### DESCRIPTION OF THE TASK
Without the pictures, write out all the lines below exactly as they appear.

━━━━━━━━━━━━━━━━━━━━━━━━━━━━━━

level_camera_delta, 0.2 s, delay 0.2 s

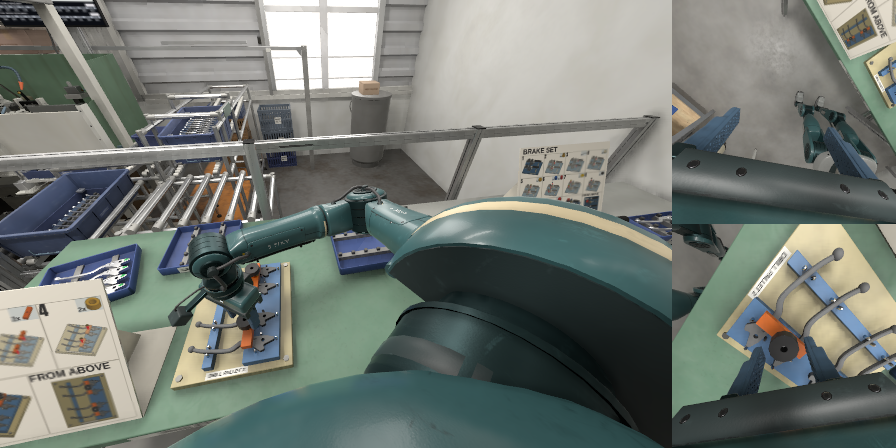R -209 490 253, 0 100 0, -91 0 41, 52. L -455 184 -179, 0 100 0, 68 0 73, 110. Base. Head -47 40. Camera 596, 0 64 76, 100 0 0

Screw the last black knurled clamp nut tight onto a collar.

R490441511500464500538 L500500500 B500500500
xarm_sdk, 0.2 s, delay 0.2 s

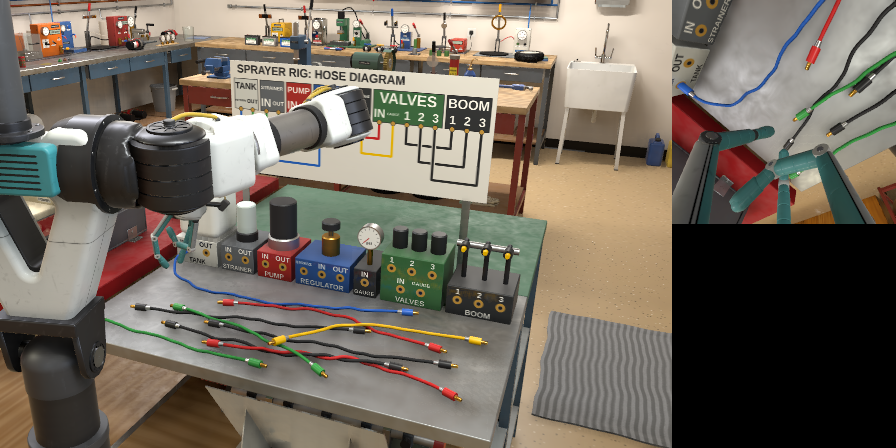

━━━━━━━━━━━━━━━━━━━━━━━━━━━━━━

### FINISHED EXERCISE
level_camera_delta, 0.2 s, delay 0.2 s

R -209 490 253, 0 100 0, -91 0 41, 52. L -455 184 -179, 0 100 0, 68 0 73, 110. Base. Head -47 40. Camera 596, 0 64 76, 100 0 0

Screw the last black knurled clamp nut tight onto a collar.

R490441511500464500538 L500500500 B500500500
xarm_sdk, 0.2 s, delay 0.2 s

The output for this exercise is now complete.